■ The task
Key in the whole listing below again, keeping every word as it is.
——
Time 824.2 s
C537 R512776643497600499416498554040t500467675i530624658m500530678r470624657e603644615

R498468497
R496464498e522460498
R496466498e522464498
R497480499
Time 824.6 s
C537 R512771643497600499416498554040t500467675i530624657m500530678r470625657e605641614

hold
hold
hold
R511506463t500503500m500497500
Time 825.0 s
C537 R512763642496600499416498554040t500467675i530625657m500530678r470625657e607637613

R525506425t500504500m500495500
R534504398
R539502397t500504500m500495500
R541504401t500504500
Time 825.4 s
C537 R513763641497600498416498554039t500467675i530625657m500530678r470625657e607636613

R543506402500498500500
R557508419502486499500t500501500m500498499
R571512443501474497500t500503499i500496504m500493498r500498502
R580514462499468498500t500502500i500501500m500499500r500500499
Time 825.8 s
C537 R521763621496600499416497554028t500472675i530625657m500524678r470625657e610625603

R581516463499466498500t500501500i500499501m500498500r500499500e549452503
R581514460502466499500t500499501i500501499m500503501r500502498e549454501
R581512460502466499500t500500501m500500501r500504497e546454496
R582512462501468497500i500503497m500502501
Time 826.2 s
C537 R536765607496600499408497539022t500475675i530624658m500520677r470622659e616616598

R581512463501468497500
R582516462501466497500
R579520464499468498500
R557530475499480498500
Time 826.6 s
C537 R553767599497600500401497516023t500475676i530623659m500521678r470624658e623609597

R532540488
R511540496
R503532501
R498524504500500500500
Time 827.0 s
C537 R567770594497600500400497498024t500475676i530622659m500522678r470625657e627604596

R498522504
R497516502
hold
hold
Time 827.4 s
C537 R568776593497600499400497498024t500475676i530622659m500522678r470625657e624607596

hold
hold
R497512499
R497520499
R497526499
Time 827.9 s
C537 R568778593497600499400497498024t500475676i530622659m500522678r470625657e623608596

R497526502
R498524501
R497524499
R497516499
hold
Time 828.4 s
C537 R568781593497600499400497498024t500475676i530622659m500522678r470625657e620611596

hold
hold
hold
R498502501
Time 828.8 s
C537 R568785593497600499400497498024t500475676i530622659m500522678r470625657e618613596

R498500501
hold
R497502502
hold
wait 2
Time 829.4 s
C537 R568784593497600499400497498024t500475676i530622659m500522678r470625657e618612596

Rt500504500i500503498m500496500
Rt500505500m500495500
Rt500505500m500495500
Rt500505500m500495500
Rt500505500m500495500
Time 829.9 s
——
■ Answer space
Time 824.2 s
C537 R512776643497600499416498554040t500467675i530624658m500530678r470624657e603644615

R498468497
R496464498e522460498
R496466498e522464498
R497480499
Time 824.6 s
C537 R512771643497600499416498554040t500467675i530624657m500530678r470625657e605641614

hold
hold
hold
R511506463t500503500m500497500
Time 825.0 s
C537 R512763642496600499416498554040t500467675i530625657m500530678r470625657e607637613

R525506425t500504500m500495500
R534504398
R539502397t500504500m500495500
R541504401t500504500
Time 825.4 s
C537 R513763641497600498416498554039t500467675i530625657m500530678r470625657e607636613

R543506402500498500500
R557508419502486499500t500501500m500498499
R571512443501474497500t500503499i500496504m500493498r500498502
R580514462499468498500t500502500i500501500m500499500r500500499
Time 825.8 s
C537 R521763621496600499416497554028t500472675i530625657m500524678r470625657e610625603

R581516463499466498500t500501500i500499501m500498500r500499500e549452503
R581514460502466499500t500499501i500501499m500503501r500502498e549454501
R581512460502466499500t500500501m500500501r500504497e546454496
R582512462501468497500i500503497m500502501
Time 826.2 s
C537 R536765607496600499408497539022t500475675i530624658m500520677r470622659e616616598

R581512463501468497500
R582516462501466497500
R579520464499468498500
R557530475499480498500
Time 826.6 s
C537 R553767599497600500401497516023t500475676i530623659m500521678r470624658e623609597

R532540488
R511540496
R503532501
R498524504500500500500
Time 827.0 s
C537 R567770594497600500400497498024t500475676i530622659m500522678r470625657e627604596

R498522504
R497516502
hold
hold
Time 827.4 s
C537 R568776593497600499400497498024t500475676i530622659m500522678r470625657e624607596

hold
hold
R497512499
R497520499
R497526499
Time 827.9 s
C537 R568778593497600499400497498024t500475676i530622659m500522678r470625657e623608596

R497526502
R498524501
R497524499
R497516499
hold
Time 828.4 s
C537 R568781593497600499400497498024t500475676i530622659m500522678r470625657e620611596

hold
hold
hold
R498502501
Time 828.8 s
C537 R568785593497600499400497498024t500475676i530622659m500522678r470625657e618613596

R498500501
hold
R497502502
hold
wait 2
Time 829.4 s
C537 R568784593497600499400497498024t500475676i530622659m500522678r470625657e618612596

Rt500504500i500503498m500496500
Rt500505500m500495500
Rt500505500m500495500
Rt500505500m500495500
Rt500505500m500495500
Time 829.9 s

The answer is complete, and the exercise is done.